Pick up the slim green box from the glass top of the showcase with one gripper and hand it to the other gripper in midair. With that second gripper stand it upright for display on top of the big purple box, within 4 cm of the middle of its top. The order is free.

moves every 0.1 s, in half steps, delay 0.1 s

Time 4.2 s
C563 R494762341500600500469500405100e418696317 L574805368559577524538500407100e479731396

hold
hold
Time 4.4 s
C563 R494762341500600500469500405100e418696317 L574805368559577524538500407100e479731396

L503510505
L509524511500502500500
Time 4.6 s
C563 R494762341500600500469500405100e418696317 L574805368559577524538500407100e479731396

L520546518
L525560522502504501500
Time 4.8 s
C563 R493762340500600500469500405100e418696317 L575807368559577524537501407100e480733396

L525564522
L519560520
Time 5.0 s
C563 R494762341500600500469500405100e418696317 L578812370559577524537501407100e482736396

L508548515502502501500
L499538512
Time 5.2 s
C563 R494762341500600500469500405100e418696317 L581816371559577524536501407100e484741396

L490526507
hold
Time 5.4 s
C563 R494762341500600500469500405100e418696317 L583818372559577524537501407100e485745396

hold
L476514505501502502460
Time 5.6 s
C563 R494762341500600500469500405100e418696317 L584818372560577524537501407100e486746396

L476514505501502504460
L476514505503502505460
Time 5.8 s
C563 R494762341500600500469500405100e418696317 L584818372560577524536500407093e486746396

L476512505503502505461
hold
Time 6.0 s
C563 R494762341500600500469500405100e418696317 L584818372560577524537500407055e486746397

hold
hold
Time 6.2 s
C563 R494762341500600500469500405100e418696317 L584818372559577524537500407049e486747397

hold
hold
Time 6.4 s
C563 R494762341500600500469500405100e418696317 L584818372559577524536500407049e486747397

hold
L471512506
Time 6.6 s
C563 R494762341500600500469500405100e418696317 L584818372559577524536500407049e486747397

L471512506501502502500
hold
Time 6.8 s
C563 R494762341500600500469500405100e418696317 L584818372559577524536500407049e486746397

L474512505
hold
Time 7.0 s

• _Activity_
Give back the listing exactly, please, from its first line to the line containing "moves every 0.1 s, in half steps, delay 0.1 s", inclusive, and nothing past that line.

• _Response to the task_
Pick up the slim green box from the glass top of the showcase with one gripper and hand it to the other gripper in midair. With that second gripper stand it upright for display on top of the big purple box, within 4 cm of the middle of its top. The order is free.

moves every 0.1 s, in half steps, delay 0.1 s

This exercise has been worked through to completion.